Commanders and leaders
- Karl von Bülow; Max von Hausen;: Édouard Michel;

Strength
- 107,000: 35,000

Casualties and losses
- 300 killed, 600 wounded or missing: c. 15,000; (including 6,700 POW);

= Siege of Namur (1914) =

1914 battle of the German invasion of Belgium during WWI

The siege of Namur (siège de Namur) was a battle between Belgian and German forces around the fortified city of Namur during the First World War. Namur was defended by a ring of modern fortresses, known as the Fortified Position of Namur and guarded by the 4th Division of the Belgian Army. The purpose of the fortified Belgian cities was to delay an invasion force until troops from the states guaranteeing Belgian independence came to their aid. The French Fifth Army planned to counter-attack while the Germans were besieging Namur.

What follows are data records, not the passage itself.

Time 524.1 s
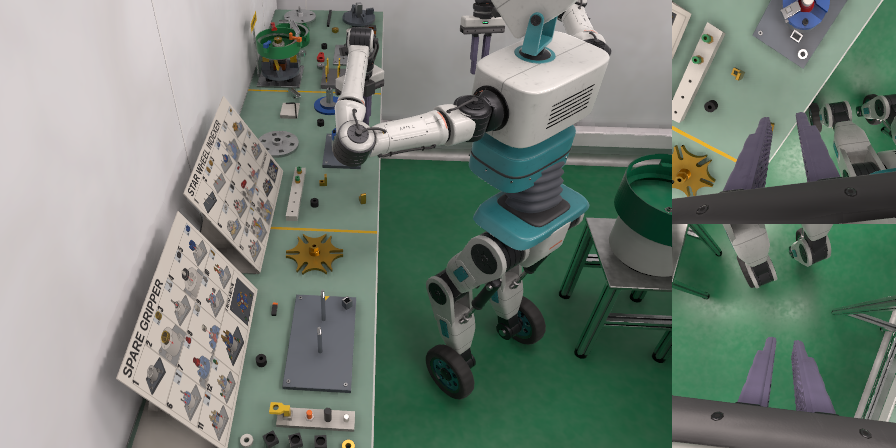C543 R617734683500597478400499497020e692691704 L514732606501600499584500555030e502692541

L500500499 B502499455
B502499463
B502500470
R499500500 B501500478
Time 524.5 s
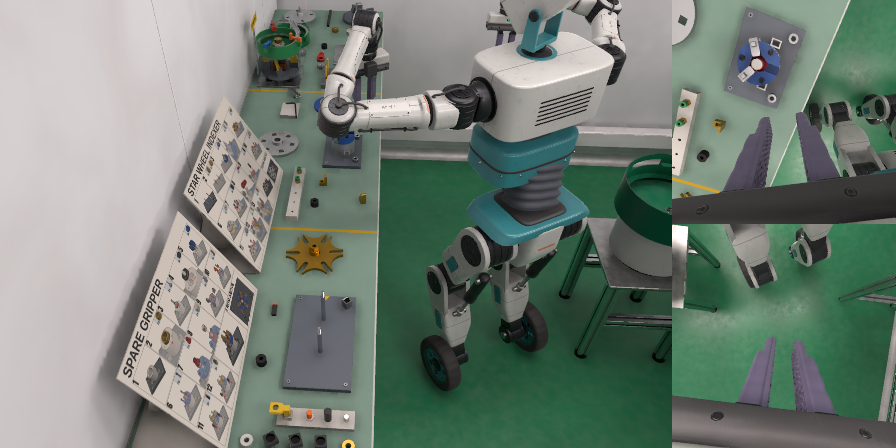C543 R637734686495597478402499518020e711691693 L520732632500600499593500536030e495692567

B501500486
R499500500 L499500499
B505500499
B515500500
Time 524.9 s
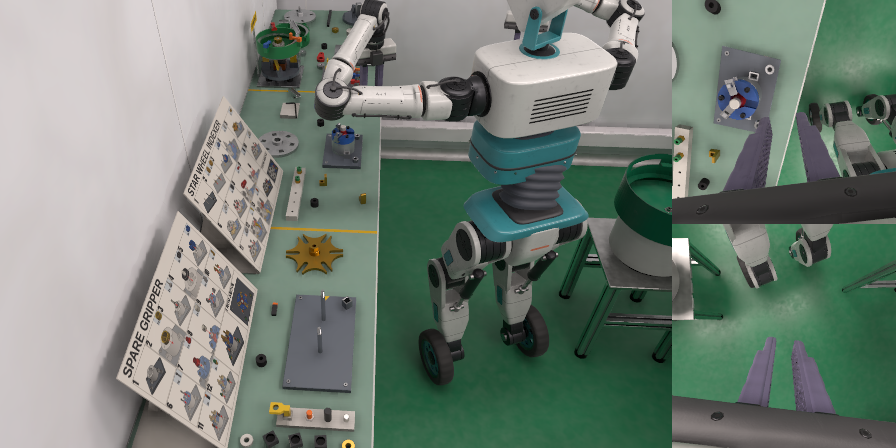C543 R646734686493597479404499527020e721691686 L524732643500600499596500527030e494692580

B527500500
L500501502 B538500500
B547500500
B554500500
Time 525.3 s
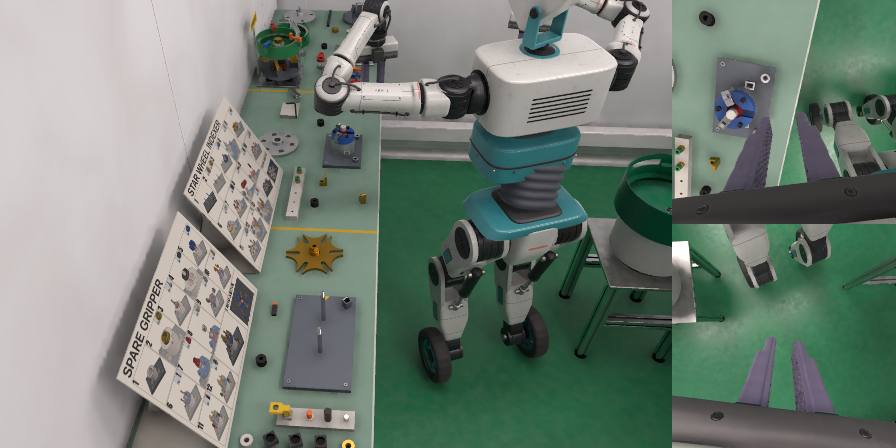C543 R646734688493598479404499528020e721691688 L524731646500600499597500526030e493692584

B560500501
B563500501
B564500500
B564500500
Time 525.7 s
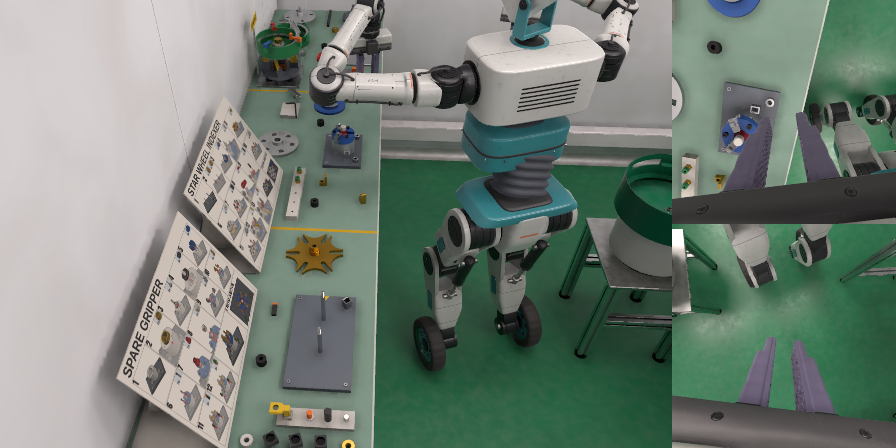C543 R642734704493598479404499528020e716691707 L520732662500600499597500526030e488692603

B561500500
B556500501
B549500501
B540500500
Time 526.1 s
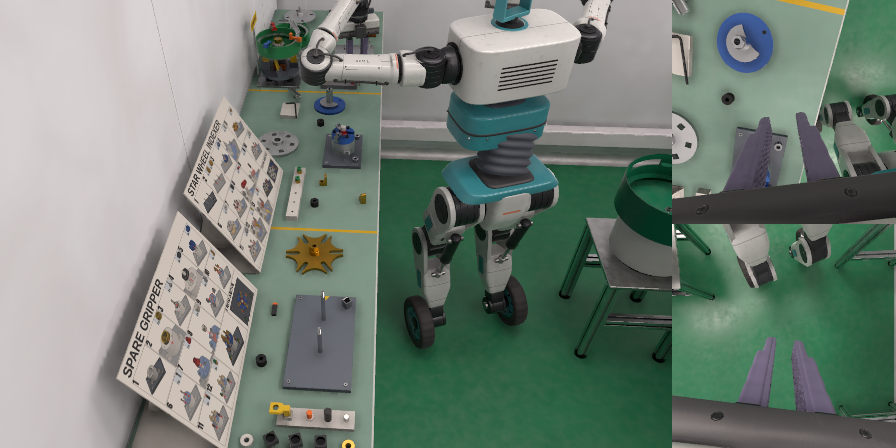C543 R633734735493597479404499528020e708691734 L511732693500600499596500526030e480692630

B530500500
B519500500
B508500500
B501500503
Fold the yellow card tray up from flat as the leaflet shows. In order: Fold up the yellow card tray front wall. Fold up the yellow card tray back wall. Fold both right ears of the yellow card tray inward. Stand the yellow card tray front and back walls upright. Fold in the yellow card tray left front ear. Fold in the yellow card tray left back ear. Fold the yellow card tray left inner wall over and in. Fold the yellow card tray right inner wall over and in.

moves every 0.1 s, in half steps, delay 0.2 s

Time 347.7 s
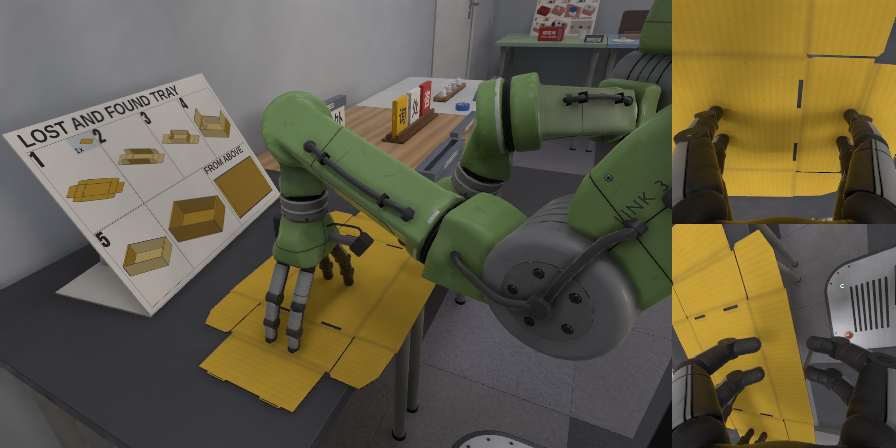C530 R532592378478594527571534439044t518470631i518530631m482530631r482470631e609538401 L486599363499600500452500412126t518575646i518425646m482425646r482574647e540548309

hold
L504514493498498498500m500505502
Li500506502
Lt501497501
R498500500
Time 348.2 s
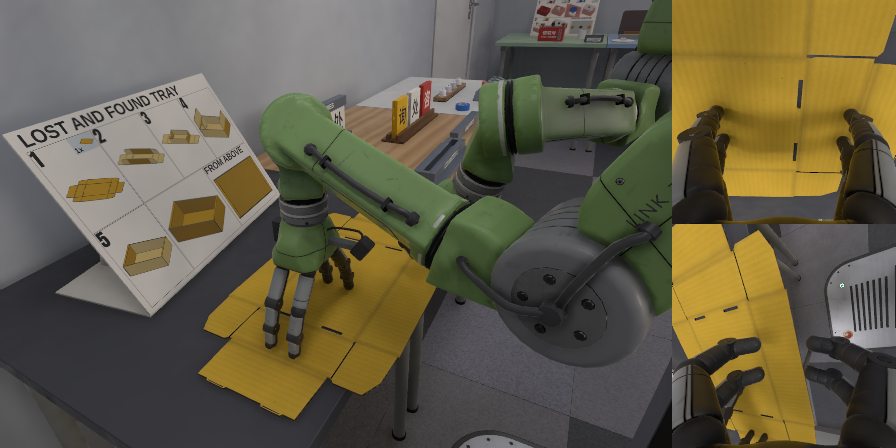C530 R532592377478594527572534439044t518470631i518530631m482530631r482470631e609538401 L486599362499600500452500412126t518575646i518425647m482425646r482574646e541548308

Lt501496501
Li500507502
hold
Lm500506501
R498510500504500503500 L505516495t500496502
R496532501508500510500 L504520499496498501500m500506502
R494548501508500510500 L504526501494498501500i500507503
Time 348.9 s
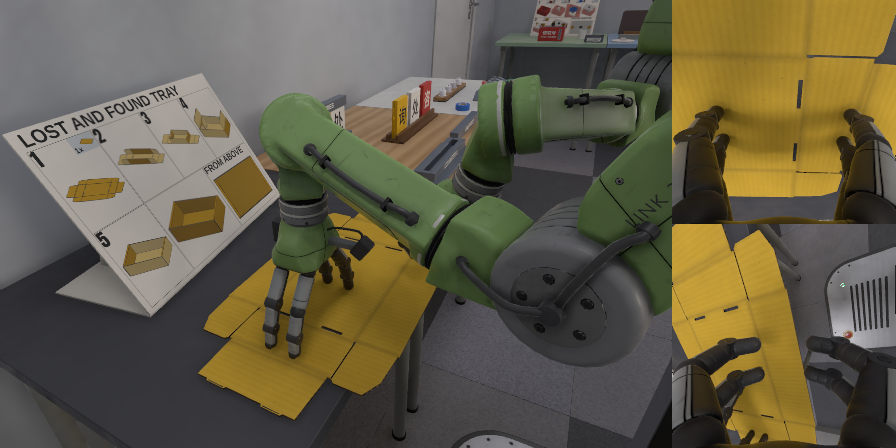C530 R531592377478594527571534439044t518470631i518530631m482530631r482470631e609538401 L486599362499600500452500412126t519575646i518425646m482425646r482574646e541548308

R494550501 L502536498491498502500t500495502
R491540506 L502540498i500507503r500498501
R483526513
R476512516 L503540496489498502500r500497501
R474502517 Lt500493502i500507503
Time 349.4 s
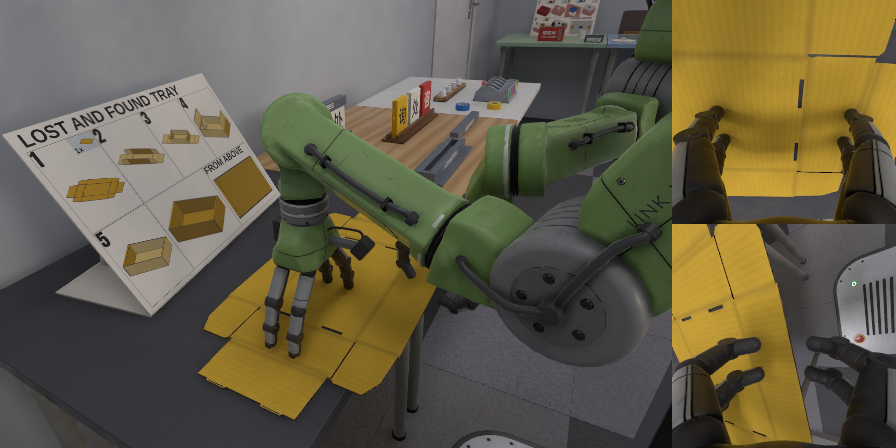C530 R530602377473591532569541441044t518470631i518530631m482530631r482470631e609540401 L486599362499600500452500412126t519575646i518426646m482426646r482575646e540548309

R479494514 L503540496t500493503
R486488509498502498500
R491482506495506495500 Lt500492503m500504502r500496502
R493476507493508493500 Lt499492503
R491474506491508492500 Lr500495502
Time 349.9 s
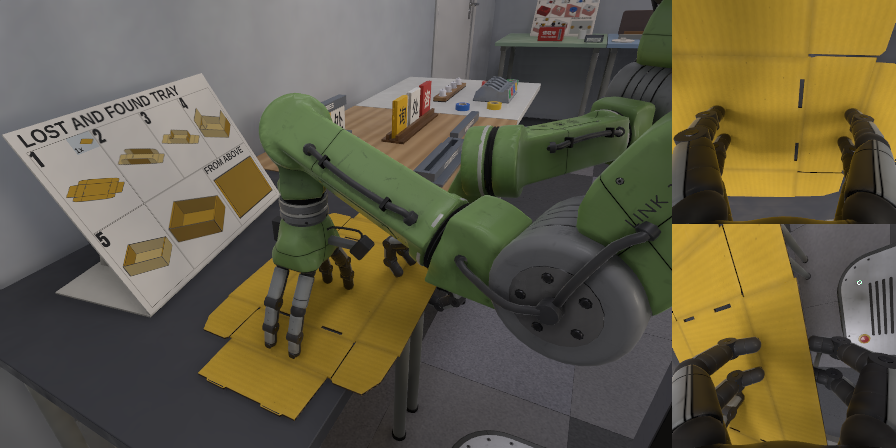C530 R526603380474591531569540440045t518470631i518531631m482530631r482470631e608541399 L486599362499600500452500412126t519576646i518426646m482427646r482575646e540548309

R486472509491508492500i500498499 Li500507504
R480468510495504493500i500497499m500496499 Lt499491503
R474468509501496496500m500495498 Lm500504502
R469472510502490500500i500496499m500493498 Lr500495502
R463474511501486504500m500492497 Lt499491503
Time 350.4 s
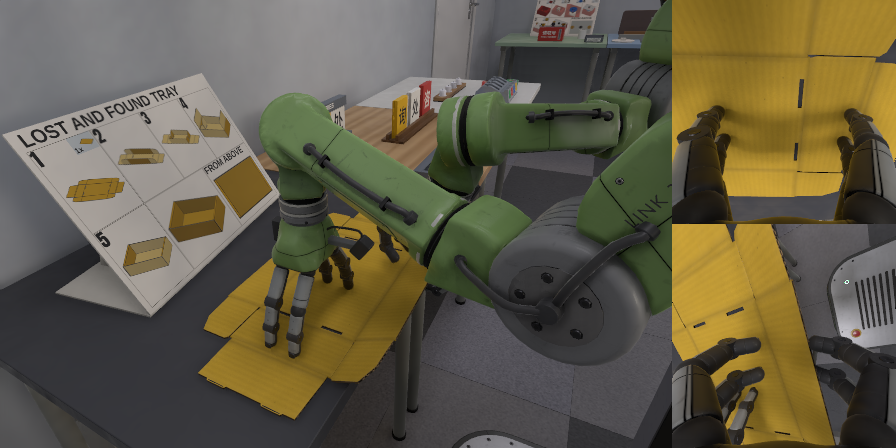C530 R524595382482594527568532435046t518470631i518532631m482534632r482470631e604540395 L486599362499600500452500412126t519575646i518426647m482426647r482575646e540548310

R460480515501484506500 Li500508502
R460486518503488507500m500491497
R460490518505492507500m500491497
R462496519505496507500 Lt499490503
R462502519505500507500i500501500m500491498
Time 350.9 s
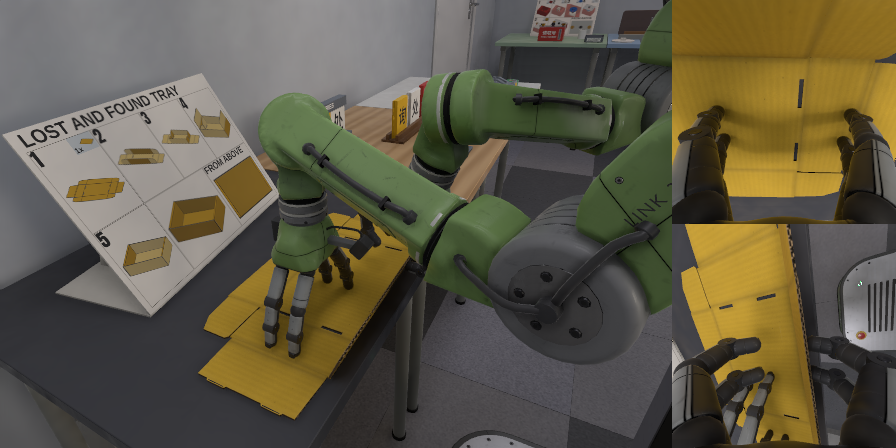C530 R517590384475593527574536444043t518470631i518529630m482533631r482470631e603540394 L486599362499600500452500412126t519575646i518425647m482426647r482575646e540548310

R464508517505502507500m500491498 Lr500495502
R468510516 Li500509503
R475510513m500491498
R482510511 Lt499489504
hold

The German 2nd Army arrived in force on 20 August 1914 and used the experience gained from the Battle of Liège (4–16 August). The Germans did not attempt a coup de main but waited until the next day and bombarded the forts using super-heavy siege artillery and four batteries on loan from Austria-Hungary. The forts were destroyed by the bombardment, some being demolished by conventional heavy artillery rather than the siege guns, due to flaws in the concrete protection encasing the forts. In contrast to Liège, the Germans reduced the forts while suffering very few casualties.

The defeat of the Fifth Army at the Battle of Charleroi on 21 August prevented the French from advancing further and only one regiment reached Namur as reinforcement. As it became clear that additional relief forces would not arrive, on 23 August survivors of the Belgian 4th Division withdrew southwards to join the Fifth Army near Saint-Gérard. The last of the Namur forts surrendered on 25 August. The 4th Division troops eventually joined the Belgian field army at Antwerp during its siege.

==Background==

===Strategic developments===

====Belgium====

Belgian military planning was based on an assumption that other powers would eject an invader but the likelihood of a German invasion did not lead to France and Britain being seen as allies or for the Belgian government intending to do more than protect its independence. The Anglo-French Entente (1904) had led the Belgians to perceive that the British attitude to Belgium had changed and that it was seen as a British protectorate. A General Staff was formed in 1910 but the Chef d'État-Major Général de l'Armée, Lieutenant-Général Harry Jungbluth was retired on 30 June 1912 and not replaced until May 1914 by Lieutenant-General Chevalier de Selliers de Moranville, who began planning for the concentration of the army and met railway officials on 29 July.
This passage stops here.